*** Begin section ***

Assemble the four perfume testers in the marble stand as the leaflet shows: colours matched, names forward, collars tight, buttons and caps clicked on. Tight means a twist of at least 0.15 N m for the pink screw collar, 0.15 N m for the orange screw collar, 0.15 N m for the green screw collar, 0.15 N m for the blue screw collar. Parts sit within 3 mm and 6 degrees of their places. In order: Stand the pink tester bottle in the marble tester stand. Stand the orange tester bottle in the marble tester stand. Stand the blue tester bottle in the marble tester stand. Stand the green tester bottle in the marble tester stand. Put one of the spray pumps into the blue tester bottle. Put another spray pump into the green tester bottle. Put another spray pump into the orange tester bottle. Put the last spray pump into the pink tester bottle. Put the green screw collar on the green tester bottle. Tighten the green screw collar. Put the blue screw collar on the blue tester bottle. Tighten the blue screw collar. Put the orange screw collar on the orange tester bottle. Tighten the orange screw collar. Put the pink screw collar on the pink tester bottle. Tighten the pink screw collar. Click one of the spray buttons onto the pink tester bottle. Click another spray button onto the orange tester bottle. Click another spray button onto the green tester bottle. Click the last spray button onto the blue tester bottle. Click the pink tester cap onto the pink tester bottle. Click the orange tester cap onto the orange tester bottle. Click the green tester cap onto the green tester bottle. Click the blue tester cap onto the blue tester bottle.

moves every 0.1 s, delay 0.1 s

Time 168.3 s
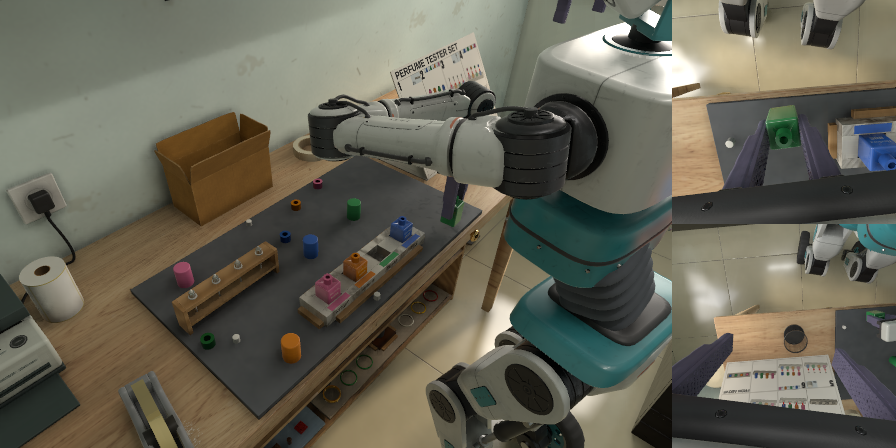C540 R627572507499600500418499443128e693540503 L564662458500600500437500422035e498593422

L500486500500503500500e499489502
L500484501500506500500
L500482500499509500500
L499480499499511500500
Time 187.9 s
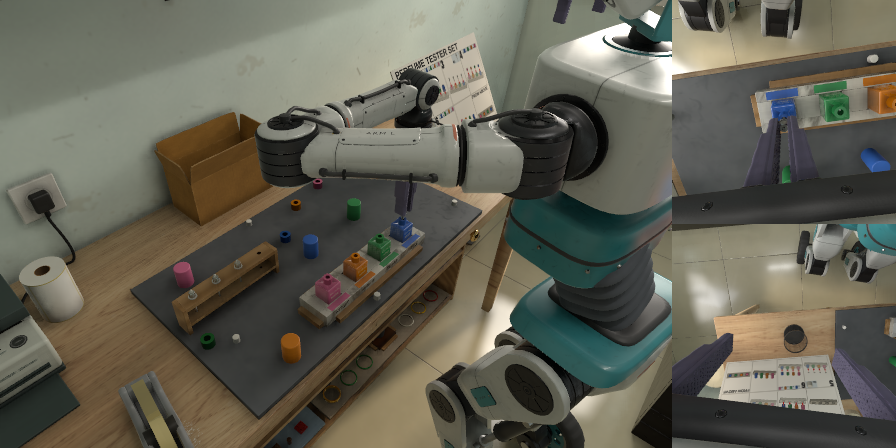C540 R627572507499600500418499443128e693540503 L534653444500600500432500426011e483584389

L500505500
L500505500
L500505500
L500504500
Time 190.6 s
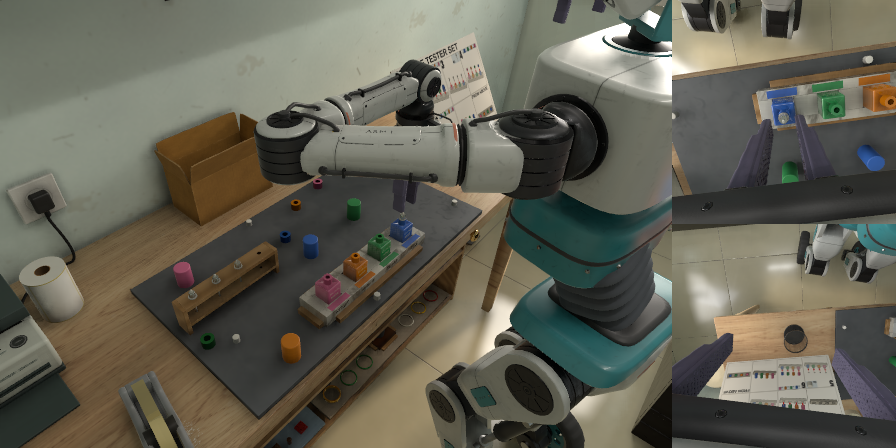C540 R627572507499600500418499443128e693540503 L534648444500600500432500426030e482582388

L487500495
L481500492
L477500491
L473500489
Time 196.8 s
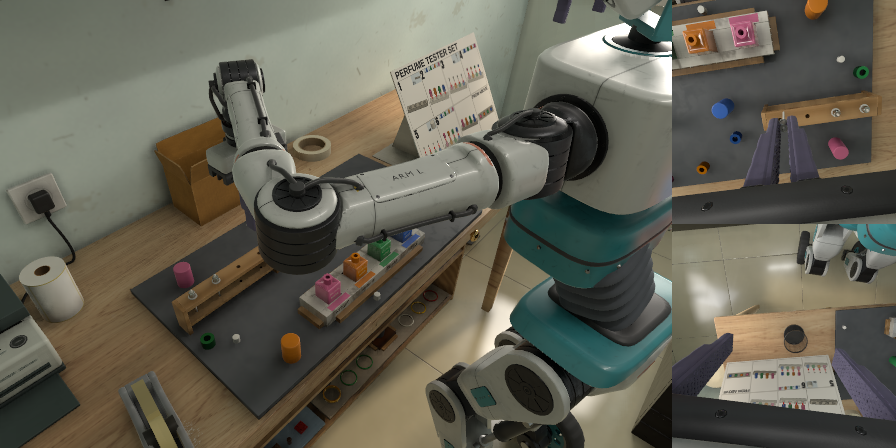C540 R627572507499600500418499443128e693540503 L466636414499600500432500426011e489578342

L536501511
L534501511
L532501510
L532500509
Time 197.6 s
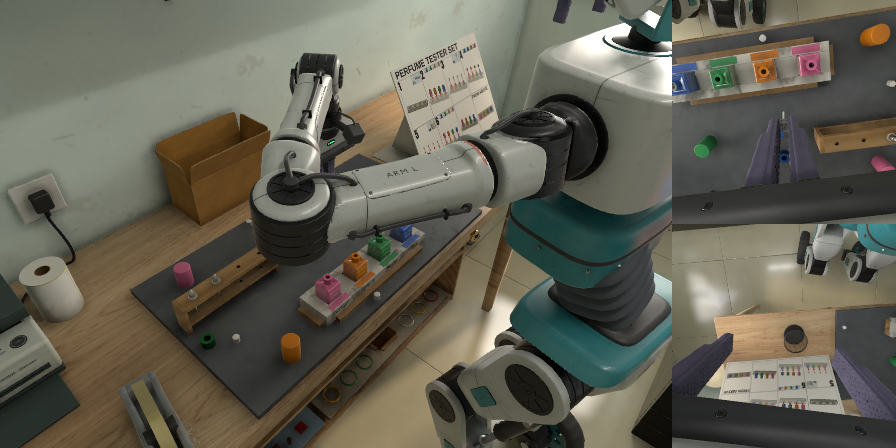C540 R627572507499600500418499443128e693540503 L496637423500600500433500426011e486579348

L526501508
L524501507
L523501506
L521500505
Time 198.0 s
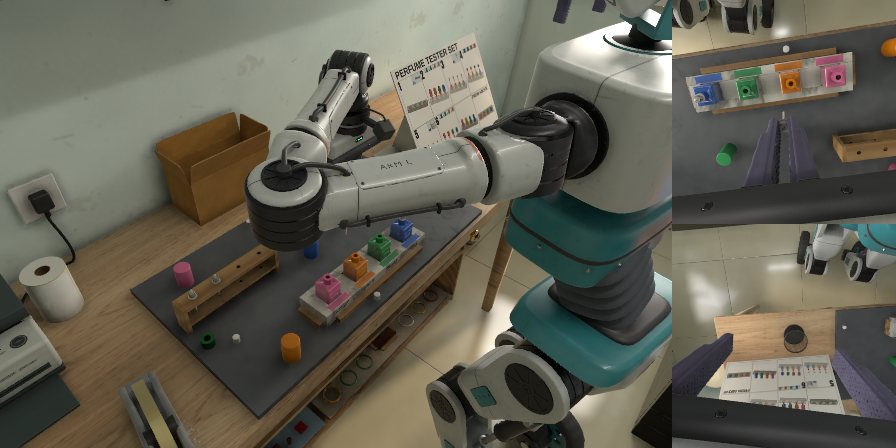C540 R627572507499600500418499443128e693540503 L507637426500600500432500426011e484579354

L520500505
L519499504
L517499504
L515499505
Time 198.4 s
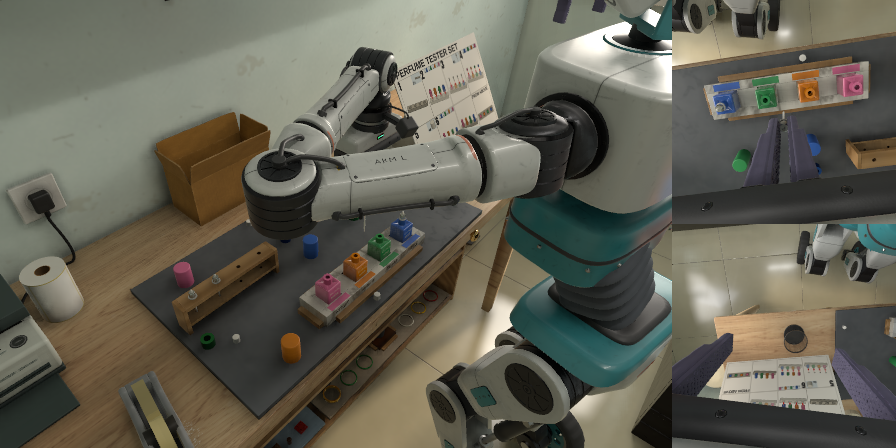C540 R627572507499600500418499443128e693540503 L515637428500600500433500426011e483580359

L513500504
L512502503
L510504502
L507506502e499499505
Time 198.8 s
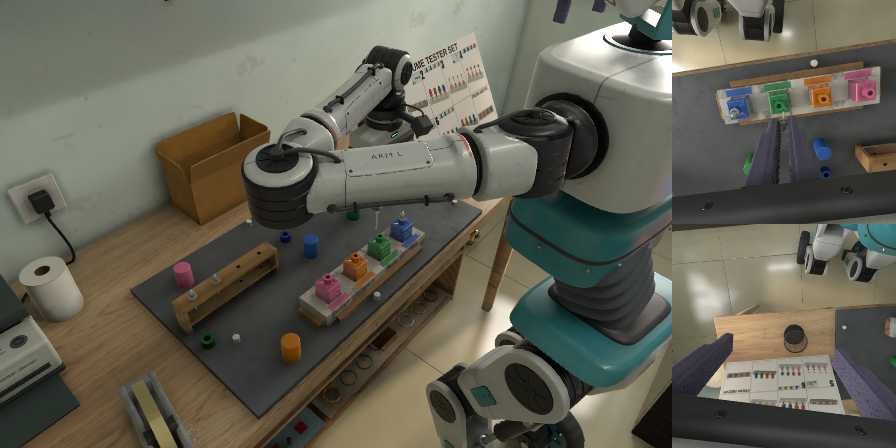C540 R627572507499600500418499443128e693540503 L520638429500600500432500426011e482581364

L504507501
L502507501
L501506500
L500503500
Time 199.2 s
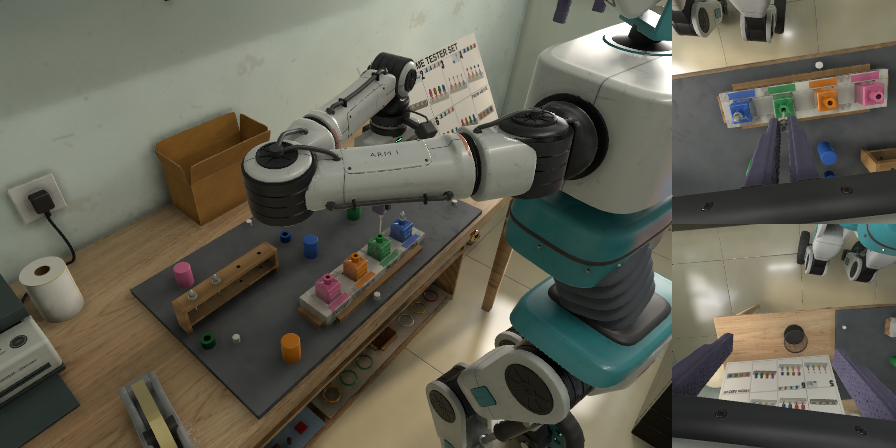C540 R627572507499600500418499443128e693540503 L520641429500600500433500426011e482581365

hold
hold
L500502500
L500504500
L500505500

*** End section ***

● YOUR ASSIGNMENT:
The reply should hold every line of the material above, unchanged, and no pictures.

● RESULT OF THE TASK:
Assemble the four perfume testers in the marble stand as the leaflet shows: colours matched, names forward, collars tight, buttons and caps clicked on. Tight means a twist of at least 0.15 N m for the pink screw collar, 0.15 N m for the orange screw collar, 0.15 N m for the green screw collar, 0.15 N m for the blue screw collar. Parts sit within 3 mm and 6 degrees of their places. In order: Stand the pink tester bottle in the marble tester stand. Stand the orange tester bottle in the marble tester stand. Stand the blue tester bottle in the marble tester stand. Stand the green tester bottle in the marble tester stand. Put one of the spray pumps into the blue tester bottle. Put another spray pump into the green tester bottle. Put another spray pump into the orange tester bottle. Put the last spray pump into the pink tester bottle. Put the green screw collar on the green tester bottle. Tighten the green screw collar. Put the blue screw collar on the blue tester bottle. Tighten the blue screw collar. Put the orange screw collar on the orange tester bottle. Tighten the orange screw collar. Put the pink screw collar on the pink tester bottle. Tighten the pink screw collar. Click one of the spray buttons onto the pink tester bottle. Click another spray button onto the orange tester bottle. Click another spray button onto the green tester bottle. Click the last spray button onto the blue tester bottle. Click the pink tester cap onto the pink tester bottle. Click the orange tester cap onto the orange tester bottle. Click the green tester cap onto the green tester bottle. Click the blue tester cap onto the blue tester bottle.

moves every 0.1 s, delay 0.1 s

Time 168.3 s
C540 R627572507499600500418499443128e693540503 L564662458500600500437500422035e498593422

L500486500500503500500e499489502
L500484501500506500500
L500482500499509500500
L499480499499511500500
Time 187.9 s
C540 R627572507499600500418499443128e693540503 L534653444500600500432500426011e483584389

L500505500
L500505500
L500505500
L500504500
Time 190.6 s
C540 R627572507499600500418499443128e693540503 L534648444500600500432500426030e482582388

L487500495
L481500492
L477500491
L473500489
Time 196.8 s
C540 R627572507499600500418499443128e693540503 L466636414499600500432500426011e489578342

L536501511
L534501511
L532501510
L532500509
Time 197.6 s
C540 R627572507499600500418499443128e693540503 L496637423500600500433500426011e486579348

L526501508
L524501507
L523501506
L521500505
Time 198.0 s
C540 R627572507499600500418499443128e693540503 L507637426500600500432500426011e484579354

L520500505
L519499504
L517499504
L515499505
Time 198.4 s
C540 R627572507499600500418499443128e693540503 L515637428500600500433500426011e483580359

L513500504
L512502503
L510504502
L507506502e499499505
Time 198.8 s
C540 R627572507499600500418499443128e693540503 L520638429500600500432500426011e482581364

L504507501
L502507501
L501506500
L500503500
Time 199.2 s
C540 R627572507499600500418499443128e693540503 L520641429500600500433500426011e482581365

hold
hold
L500502500
L500504500
L500505500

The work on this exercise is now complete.